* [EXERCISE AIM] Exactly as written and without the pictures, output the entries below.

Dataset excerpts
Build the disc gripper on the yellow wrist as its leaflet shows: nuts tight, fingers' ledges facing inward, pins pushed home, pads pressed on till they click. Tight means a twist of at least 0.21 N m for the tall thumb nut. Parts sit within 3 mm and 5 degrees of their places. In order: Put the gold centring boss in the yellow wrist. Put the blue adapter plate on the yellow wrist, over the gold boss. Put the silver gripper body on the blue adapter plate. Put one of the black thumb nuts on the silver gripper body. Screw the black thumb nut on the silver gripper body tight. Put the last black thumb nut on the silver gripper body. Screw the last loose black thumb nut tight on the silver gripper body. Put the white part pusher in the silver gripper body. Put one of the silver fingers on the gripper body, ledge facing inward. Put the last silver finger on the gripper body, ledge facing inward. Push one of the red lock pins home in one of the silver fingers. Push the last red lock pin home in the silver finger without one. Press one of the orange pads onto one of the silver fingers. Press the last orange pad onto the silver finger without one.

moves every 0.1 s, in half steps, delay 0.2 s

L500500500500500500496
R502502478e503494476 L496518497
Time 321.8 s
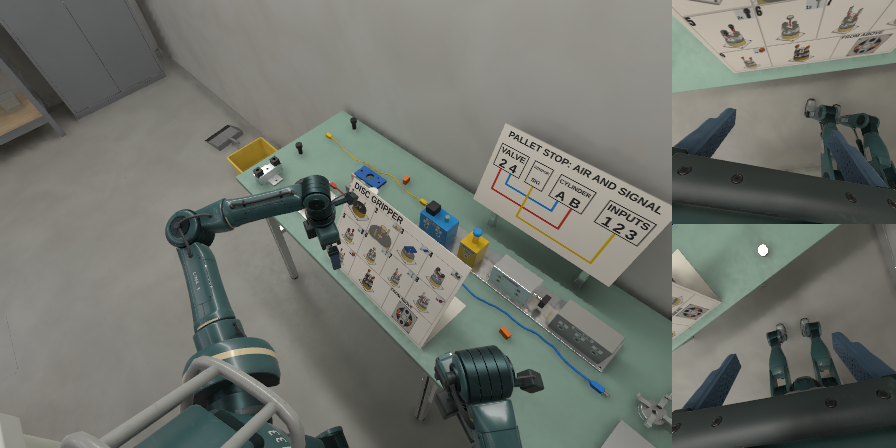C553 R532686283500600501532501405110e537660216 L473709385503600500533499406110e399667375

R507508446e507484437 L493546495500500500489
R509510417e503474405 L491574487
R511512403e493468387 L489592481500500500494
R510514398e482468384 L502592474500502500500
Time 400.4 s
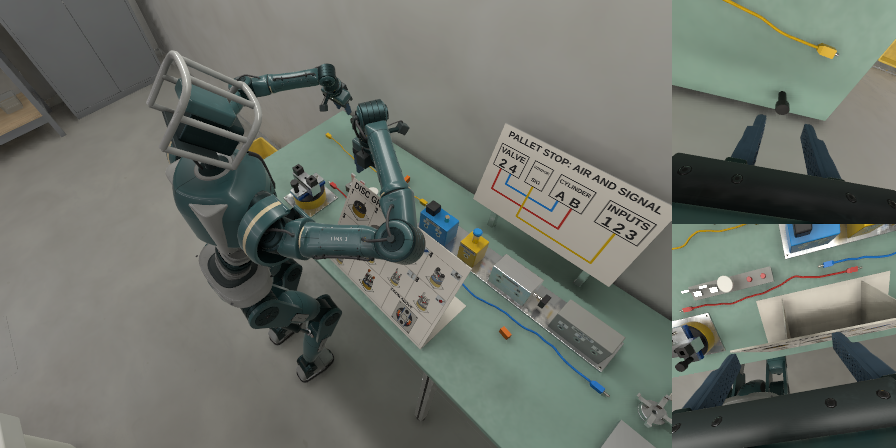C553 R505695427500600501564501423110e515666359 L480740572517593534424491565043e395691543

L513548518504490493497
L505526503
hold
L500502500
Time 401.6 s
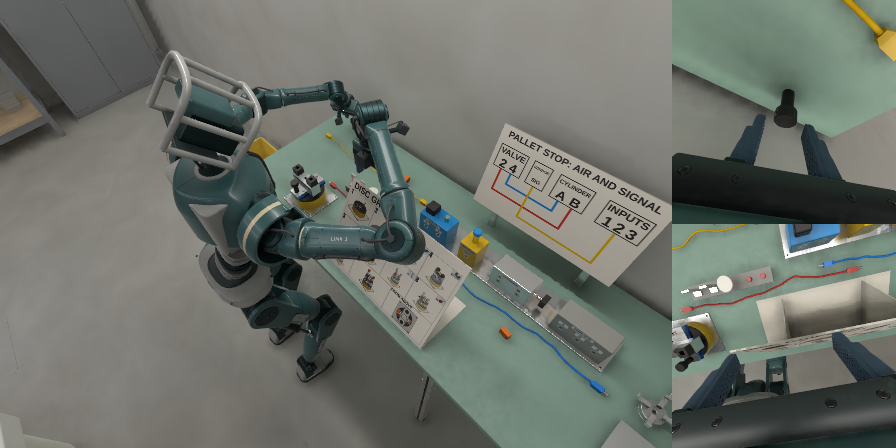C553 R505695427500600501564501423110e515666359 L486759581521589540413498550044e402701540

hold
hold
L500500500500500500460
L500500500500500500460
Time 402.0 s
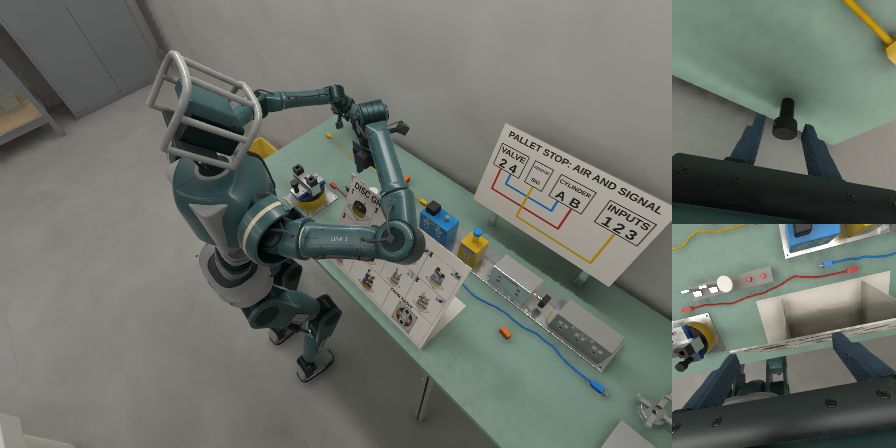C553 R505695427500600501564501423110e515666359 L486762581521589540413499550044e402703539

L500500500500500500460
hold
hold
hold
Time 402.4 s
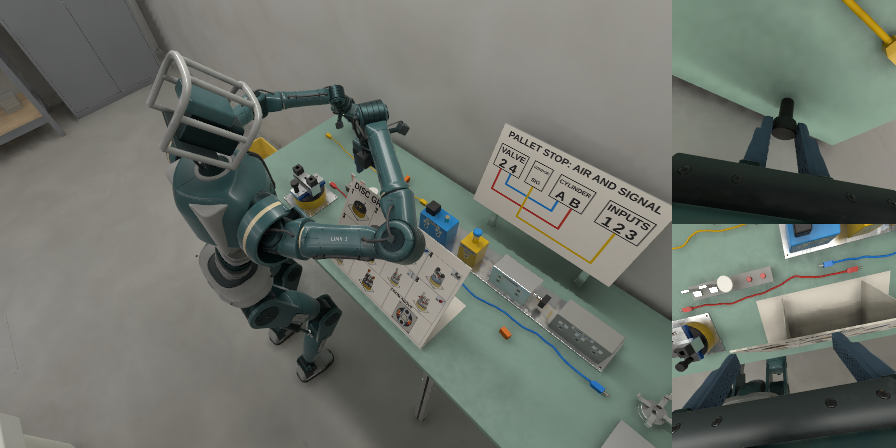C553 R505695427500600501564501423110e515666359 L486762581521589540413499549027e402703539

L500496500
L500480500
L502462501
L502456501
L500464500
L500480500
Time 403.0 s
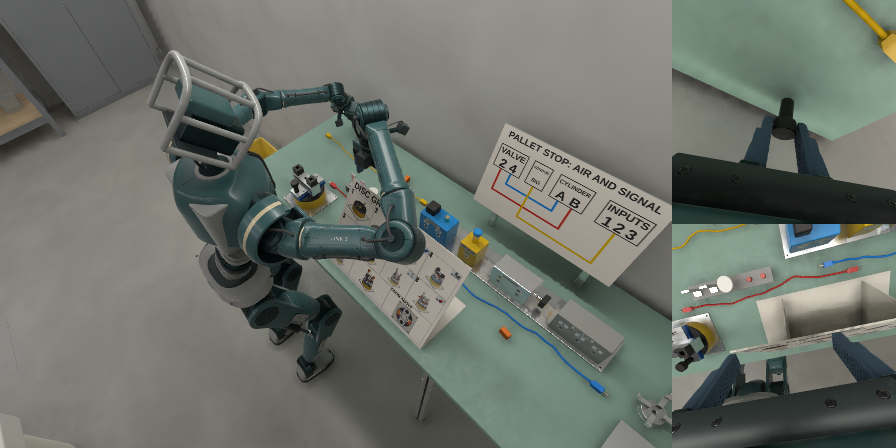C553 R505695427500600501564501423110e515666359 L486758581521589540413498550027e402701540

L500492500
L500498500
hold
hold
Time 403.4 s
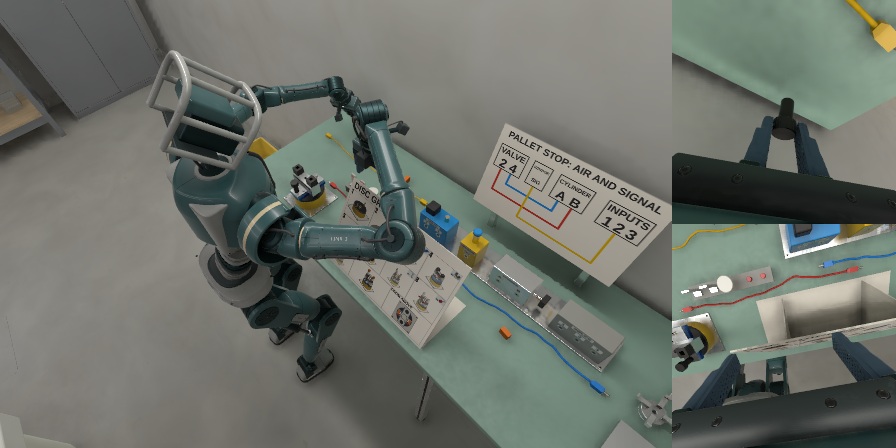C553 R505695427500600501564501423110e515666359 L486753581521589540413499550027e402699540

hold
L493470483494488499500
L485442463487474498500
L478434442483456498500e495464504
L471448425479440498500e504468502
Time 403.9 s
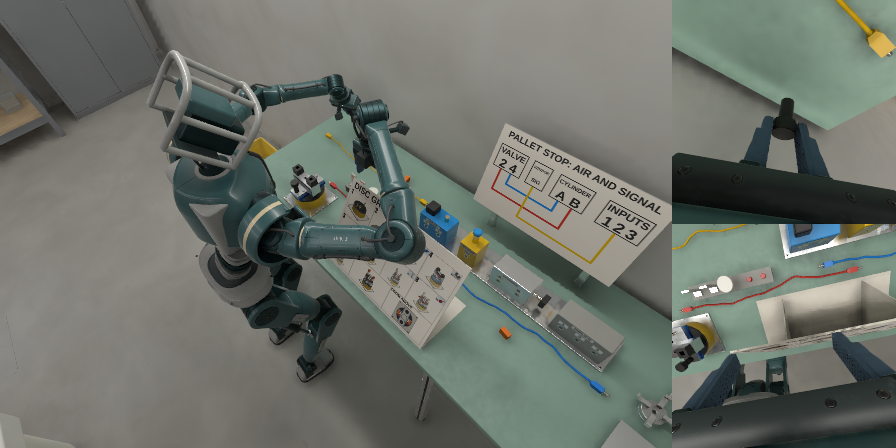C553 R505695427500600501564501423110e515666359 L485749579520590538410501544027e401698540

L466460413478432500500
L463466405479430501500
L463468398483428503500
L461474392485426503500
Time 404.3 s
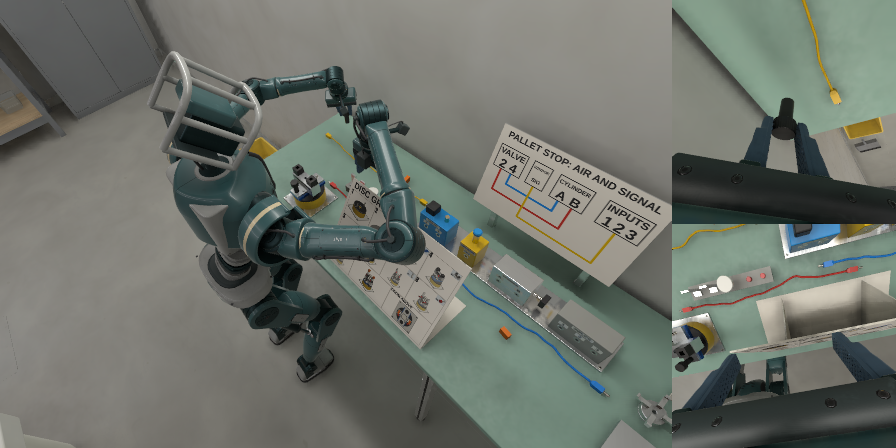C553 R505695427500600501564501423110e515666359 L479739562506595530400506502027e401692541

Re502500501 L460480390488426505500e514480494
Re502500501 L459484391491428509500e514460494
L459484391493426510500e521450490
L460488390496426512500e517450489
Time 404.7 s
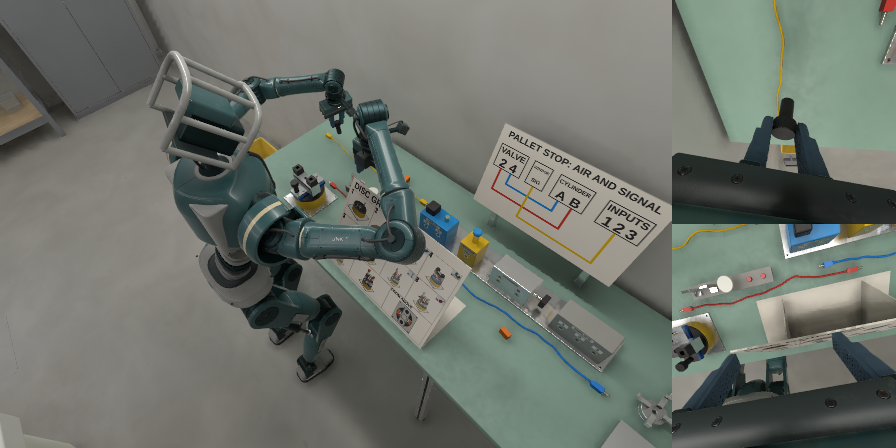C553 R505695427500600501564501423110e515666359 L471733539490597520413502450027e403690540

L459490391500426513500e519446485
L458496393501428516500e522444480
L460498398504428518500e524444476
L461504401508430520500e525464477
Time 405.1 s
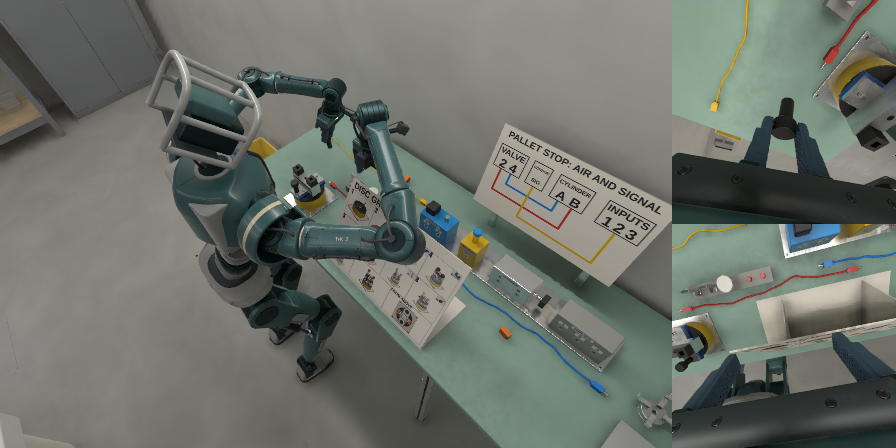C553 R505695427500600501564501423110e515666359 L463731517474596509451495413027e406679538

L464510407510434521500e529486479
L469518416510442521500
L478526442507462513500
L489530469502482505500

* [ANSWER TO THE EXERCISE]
Build the disc gripper on the yellow wrist as its leaflet shows: nuts tight, fingers' ledges facing inward, pins pushed home, pads pressed on till they click. Tight means a twist of at least 0.21 N m for the tall thumb nut. Parts sit within 3 mm and 5 degrees of their places. In order: Put the gold centring boss in the yellow wrist. Put the blue adapter plate on the yellow wrist, over the gold boss. Put the silver gripper body on the blue adapter plate. Put one of the black thumb nuts on the silver gripper body. Screw the black thumb nut on the silver gripper body tight. Put the last black thumb nut on the silver gripper body. Screw the last loose black thumb nut tight on the silver gripper body. Put the white part pusher in the silver gripper body. Put one of the silver fingers on the gripper body, ledge facing inward. Put the last silver finger on the gripper body, ledge facing inward. Push one of the red lock pins home in one of the silver fingers. Push the last red lock pin home in the silver finger without one. Press one of the orange pads onto one of the silver fingers. Press the last orange pad onto the silver finger without one.

moves every 0.1 s, in half steps, delay 0.2 s

L500500500500500500496
R502502478e503494476 L496518497
Time 321.8 s
C553 R532686283500600501532501405110e537660216 L473709385503600500533499406110e399667375

R507508446e507484437 L493546495500500500489
R509510417e503474405 L491574487
R511512403e493468387 L489592481500500500494
R510514398e482468384 L502592474500502500500
Time 400.4 s
C553 R505695427500600501564501423110e515666359 L480740572517593534424491565043e395691543

L513548518504490493497
L505526503
hold
L500502500
Time 401.6 s
C553 R505695427500600501564501423110e515666359 L486759581521589540413498550044e402701540

hold
hold
L500500500500500500460
L500500500500500500460
Time 402.0 s
C553 R505695427500600501564501423110e515666359 L486762581521589540413499550044e402703539

L500500500500500500460
hold
hold
hold
Time 402.4 s
C553 R505695427500600501564501423110e515666359 L486762581521589540413499549027e402703539

L500496500
L500480500
L502462501
L502456501
L500464500
L500480500
Time 403.0 s
C553 R505695427500600501564501423110e515666359 L486758581521589540413498550027e402701540

L500492500
L500498500
hold
hold
Time 403.4 s
C553 R505695427500600501564501423110e515666359 L486753581521589540413499550027e402699540

hold
L493470483494488499500
L485442463487474498500
L478434442483456498500e495464504
L471448425479440498500e504468502
Time 403.9 s
C553 R505695427500600501564501423110e515666359 L485749579520590538410501544027e401698540

L466460413478432500500
L463466405479430501500
L463468398483428503500
L461474392485426503500
Time 404.3 s
C553 R505695427500600501564501423110e515666359 L479739562506595530400506502027e401692541

Re502500501 L460480390488426505500e514480494
Re502500501 L459484391491428509500e514460494
L459484391493426510500e521450490
L460488390496426512500e517450489
Time 404.7 s
C553 R505695427500600501564501423110e515666359 L471733539490597520413502450027e403690540

L459490391500426513500e519446485
L458496393501428516500e522444480
L460498398504428518500e524444476
L461504401508430520500e525464477
Time 405.1 s
C553 R505695427500600501564501423110e515666359 L463731517474596509451495413027e406679538

L464510407510434521500e529486479
L469518416510442521500
L478526442507462513500
L489530469502482505500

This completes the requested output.